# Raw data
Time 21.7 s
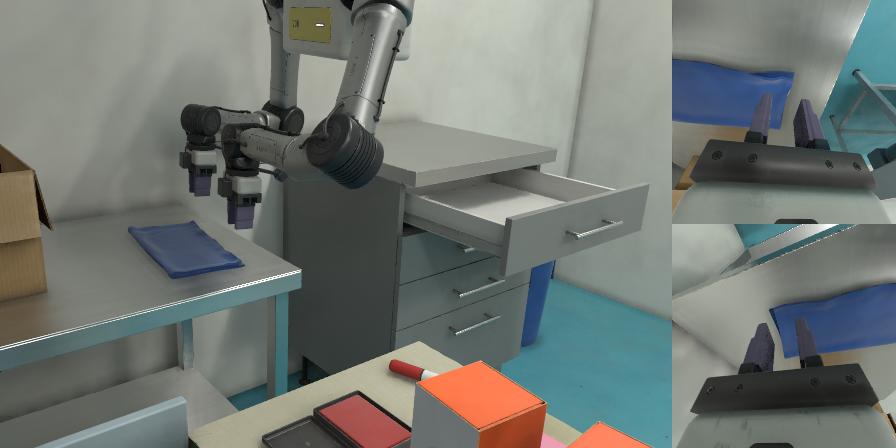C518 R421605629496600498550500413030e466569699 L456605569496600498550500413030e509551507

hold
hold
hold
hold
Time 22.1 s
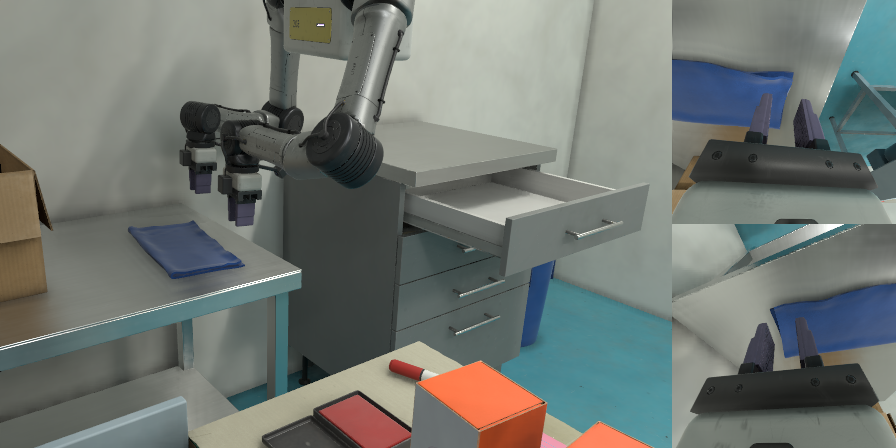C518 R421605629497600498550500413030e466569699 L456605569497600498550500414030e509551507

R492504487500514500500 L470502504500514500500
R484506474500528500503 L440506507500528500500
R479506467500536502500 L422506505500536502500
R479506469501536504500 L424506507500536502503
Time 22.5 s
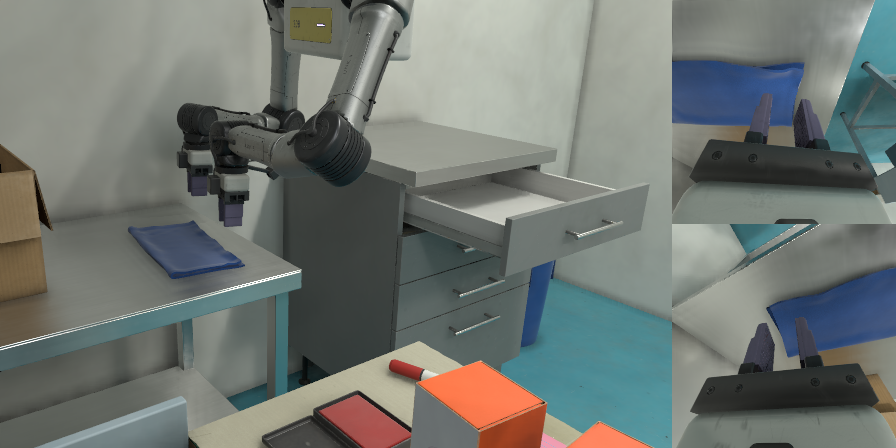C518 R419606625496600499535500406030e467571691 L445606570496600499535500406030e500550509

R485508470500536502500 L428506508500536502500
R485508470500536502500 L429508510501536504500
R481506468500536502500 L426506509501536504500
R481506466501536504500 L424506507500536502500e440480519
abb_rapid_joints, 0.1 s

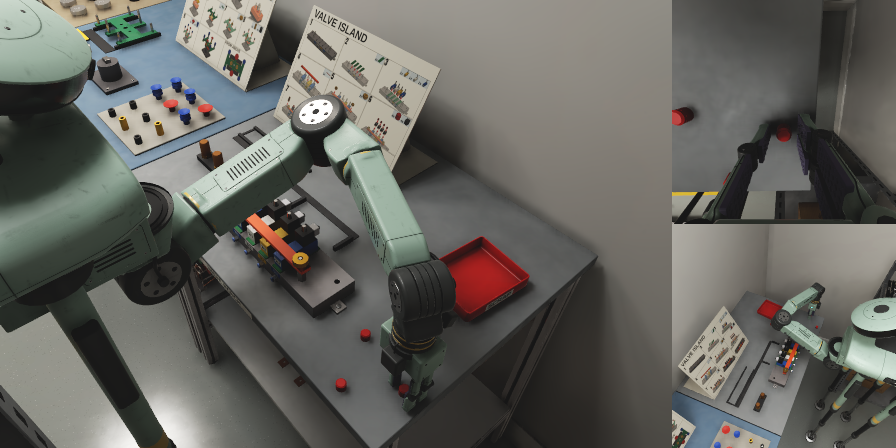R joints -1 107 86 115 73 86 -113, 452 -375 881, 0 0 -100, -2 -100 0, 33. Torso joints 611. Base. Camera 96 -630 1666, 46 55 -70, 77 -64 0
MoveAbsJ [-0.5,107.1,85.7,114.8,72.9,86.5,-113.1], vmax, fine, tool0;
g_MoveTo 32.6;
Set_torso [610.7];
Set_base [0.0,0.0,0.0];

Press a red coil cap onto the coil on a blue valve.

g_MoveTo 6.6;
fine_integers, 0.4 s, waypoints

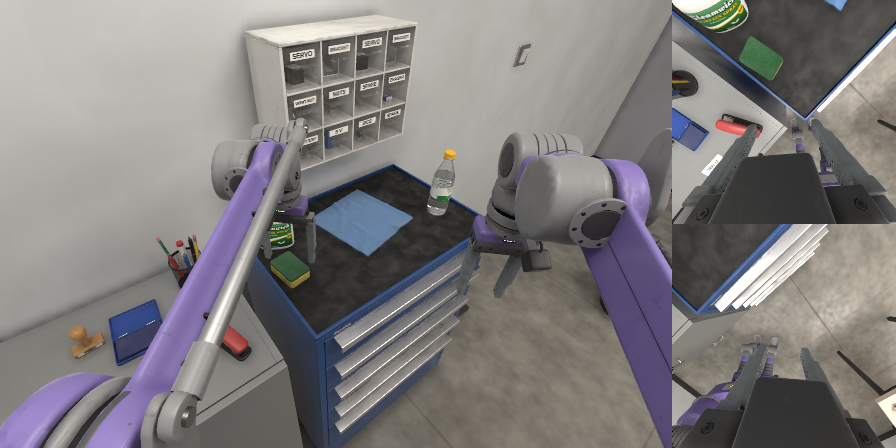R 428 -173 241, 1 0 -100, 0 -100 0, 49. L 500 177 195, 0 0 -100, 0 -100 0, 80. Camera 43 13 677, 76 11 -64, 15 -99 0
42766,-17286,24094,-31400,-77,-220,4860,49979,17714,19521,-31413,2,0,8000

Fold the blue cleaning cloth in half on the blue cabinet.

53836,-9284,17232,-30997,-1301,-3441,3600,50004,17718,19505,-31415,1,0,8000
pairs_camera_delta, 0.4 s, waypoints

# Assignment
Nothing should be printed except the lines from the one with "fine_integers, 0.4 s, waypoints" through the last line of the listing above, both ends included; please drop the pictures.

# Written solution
fine_integers, 0.4 s, waypoints

R 428 -173 241, 1 0 -100, 0 -100 0, 49. L 500 177 195, 0 0 -100, 0 -100 0, 80. Camera 43 13 677, 76 11 -64, 15 -99 0
42766,-17286,24094,-31400,-77,-220,4860,49979,17714,19521,-31413,2,0,8000

Fold the blue cleaning cloth in half on the blue cabinet.

53836,-9284,17232,-30997,-1301,-3441,3600,50004,17718,19505,-31415,1,0,8000
pairs_camera_delta, 0.4 s, waypoints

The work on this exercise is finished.